Parliament’s own Work and Pensions Committee has now confirmed what disability campaigners and welfare experts have been warning for months. The government has shrugged.
It is not a worst-case scenario, by the way – it is the government’s own projection.
And this is before it implements its delayed – but not cancelled – cuts to Personal Independence Payment (PIP) — a move that could strip hundreds of thousands more of essential support.
The Commons’ Work and Pensions Select Committee, chaired by Labour’s Debbie Abrahams, has formally recognised that the government’s remaining welfare reforms — even after some of the most controversial plans were delayed — will cause significant, lasting harm.
This is not partisan criticism from the opposition.
It is a warning from within Labour itself — from an MP with a track record of advocating for disabled people and welfare claimants.
Abrahams and the cross-party committee she leads have laid out the consequences clearly: people will be made poorer, and the policies are being implemented without the necessary infrastructure, evidence, or safeguards in place.
A calculated betrayal
Despite the government’s earlier U-turn on some of its welfare plans — including pausing proposed changes to PIP and reversing a freeze on the incapacity element of Universal Credit for existing claimants — it is pressing ahead with a massive cut in support for future claimants.
Starting next year, anyone who newly claims Universal Credit because of a health condition or disability, but who is not deemed to have “severe or terminal” conditions, will see their monthly support slashed from £423.27 to just £217.26.
That’s a loss of more than £200 per month — in many cases, their primary or only source of income.
The government’s own modelling shows this will plunge at least 50,000 people into poverty by 2030.

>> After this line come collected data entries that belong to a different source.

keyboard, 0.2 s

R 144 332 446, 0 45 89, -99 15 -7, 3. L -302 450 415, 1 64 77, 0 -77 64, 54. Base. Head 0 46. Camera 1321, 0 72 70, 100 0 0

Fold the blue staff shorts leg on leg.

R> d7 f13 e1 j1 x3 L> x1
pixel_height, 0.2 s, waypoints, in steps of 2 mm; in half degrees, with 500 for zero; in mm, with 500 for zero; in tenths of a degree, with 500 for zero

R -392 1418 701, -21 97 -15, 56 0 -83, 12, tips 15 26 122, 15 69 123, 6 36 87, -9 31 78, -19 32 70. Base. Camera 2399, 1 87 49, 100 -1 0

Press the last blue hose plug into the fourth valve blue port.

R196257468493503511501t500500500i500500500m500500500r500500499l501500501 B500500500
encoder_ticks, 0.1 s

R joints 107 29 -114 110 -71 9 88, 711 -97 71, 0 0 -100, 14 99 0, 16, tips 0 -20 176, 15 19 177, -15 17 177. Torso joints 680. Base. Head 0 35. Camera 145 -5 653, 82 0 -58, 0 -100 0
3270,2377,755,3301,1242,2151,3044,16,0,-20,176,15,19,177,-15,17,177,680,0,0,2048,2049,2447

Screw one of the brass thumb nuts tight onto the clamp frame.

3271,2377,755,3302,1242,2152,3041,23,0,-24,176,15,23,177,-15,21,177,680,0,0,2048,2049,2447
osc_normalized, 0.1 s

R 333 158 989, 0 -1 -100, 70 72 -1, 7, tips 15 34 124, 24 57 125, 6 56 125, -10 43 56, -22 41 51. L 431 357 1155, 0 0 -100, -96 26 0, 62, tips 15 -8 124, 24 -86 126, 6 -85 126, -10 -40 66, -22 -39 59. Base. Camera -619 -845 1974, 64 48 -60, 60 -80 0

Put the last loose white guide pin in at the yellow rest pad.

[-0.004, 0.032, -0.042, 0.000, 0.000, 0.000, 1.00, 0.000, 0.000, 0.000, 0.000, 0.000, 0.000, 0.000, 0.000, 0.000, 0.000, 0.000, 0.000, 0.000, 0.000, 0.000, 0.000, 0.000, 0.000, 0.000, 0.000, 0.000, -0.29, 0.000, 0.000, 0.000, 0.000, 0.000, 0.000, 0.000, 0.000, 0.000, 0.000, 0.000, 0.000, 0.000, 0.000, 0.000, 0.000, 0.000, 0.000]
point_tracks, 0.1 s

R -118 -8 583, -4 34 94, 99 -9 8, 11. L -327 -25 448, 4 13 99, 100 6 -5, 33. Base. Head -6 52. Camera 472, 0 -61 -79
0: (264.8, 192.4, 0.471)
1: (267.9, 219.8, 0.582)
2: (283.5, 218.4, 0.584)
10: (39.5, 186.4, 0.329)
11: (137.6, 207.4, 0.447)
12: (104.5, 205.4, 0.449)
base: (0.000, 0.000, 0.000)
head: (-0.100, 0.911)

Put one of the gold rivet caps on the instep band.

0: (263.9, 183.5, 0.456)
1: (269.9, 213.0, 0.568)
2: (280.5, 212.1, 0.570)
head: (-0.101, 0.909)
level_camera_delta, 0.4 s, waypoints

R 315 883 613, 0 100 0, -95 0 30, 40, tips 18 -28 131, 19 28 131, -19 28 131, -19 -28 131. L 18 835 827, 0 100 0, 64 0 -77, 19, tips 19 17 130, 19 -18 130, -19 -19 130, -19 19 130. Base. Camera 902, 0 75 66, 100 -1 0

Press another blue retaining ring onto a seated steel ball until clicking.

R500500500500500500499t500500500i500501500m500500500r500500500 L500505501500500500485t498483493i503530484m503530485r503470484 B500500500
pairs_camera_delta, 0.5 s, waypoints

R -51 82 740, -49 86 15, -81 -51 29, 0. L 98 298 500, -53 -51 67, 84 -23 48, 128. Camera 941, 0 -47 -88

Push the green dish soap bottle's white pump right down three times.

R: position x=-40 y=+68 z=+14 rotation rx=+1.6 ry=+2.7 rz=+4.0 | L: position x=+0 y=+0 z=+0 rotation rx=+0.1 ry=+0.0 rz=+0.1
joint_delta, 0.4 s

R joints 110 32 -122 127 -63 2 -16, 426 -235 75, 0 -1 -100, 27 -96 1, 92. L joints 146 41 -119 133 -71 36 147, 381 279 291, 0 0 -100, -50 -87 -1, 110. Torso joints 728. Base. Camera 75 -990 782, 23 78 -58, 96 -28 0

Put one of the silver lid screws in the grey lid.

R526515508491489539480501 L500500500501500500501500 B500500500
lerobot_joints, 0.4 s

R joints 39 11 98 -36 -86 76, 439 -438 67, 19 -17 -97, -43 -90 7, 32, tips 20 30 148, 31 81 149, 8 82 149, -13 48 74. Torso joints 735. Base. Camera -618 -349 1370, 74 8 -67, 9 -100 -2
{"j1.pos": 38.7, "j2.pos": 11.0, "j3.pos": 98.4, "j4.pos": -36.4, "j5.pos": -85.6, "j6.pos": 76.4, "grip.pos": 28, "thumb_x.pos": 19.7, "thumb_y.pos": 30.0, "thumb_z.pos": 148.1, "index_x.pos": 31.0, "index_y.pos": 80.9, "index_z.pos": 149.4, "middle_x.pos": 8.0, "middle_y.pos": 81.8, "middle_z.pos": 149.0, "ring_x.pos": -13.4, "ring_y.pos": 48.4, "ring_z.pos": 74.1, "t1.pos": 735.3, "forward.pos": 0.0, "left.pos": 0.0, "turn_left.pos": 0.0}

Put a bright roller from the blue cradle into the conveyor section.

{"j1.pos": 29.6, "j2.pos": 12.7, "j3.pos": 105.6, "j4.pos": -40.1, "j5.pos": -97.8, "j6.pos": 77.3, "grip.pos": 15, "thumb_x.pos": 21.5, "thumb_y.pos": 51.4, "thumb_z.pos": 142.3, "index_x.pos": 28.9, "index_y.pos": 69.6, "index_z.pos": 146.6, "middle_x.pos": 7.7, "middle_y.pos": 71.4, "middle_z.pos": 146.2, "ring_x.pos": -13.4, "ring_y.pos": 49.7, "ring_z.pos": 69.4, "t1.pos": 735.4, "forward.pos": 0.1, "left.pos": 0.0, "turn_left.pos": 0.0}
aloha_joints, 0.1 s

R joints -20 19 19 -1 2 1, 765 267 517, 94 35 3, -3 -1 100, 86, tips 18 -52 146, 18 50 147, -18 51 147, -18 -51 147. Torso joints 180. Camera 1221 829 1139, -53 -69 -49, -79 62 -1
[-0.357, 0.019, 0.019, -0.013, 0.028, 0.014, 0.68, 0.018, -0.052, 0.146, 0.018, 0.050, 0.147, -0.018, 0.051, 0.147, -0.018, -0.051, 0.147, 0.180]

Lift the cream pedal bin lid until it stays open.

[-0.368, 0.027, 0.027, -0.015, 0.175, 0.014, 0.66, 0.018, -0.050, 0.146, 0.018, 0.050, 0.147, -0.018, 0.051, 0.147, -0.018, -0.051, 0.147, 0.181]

But rather than pause and reconsider, ministers are choosing to move forward — eyes wide open.
That is intentional harm.
The PIP cuts are not cancelled — just delayed
Much of the media attention has focused on the government’s apparent decision to drop changes to PIP eligibility, which would have seen up to 800,000 people lose out by the end of the decade.
But this is not a victory.
The government has not dropped these plans.
It has delayed them.
And the distinction is crucial.
Ministers have tied the timing of the changes to the conclusion of an upcoming PIP eligibility review.
But they have not tied the content of the changes to the outcome of that review.
In other words: the cuts are still coming.
The review is just a procedural step along the way — not a safeguard.
This is policy by stealth.
The government is softening the ground, hoping the public forgets the scale of what was proposed before it returns to implement the cuts under the cover of ‘consultation’ – if not ‘review outcomes.’
The Department for Work and Pensions says it will “co-produce” the review with disabled people — but what does that mean when the eventual policy decisions are already sketched out?
“Co-production” in name only means very little when the reality is pre-determined.
Austerity in disguise
The government claims these reforms will “rebalance” incentives within Universal Credit, suggesting that the current system discourages people from working.
But this is a false premise.
There is no evidence that cutting financial support makes it easier for disabled or ill people to work.
In fact, the opposite is true.
Removing income from people with fluctuating or limiting health conditions undermines their ability to access treatment, housing stability, or training — all of which are necessary to make employment possible.
And let’s not forget: the reforms were originally designed to deliver £5 billion a year in savings by 2030.
So this was never about improving outcomes.
It is about cutting costs – no more than that – even if those cuts come at the direct expense of people who cannot afford to lose a penny.
Keir Starmer has now even admitted that the government “didn’t get the process right.”
But this focuses on how the policy was rolled out — not what the policy is.
If the policy causes avoidable harm, what does it matter how well the process is run?
A well-managed injustice is still an injustice.
Targeting the most vulnerable: future claimants
What makes this so pernicious is that the people who will be hurt first — and worst — are those who have not yet fallen ill or become disabled.
These are future claimants, whose lives may change suddenly through accident, illness, or long-term deterioration.
They are not yet visible in the system.
They don’t appear in statistics.
But they are real people who currently have no idea that they will one day find themselves unable to work — and when they do, they will find the support they should have been able to expect has been cut in half.
How can this possibly be justified?
If anything, future claimants are even more vulnerable — facing the shock and upheaval of a newly diagnosed condition, the disruption of losing employment, the mental and emotional toll of navigating the benefits system.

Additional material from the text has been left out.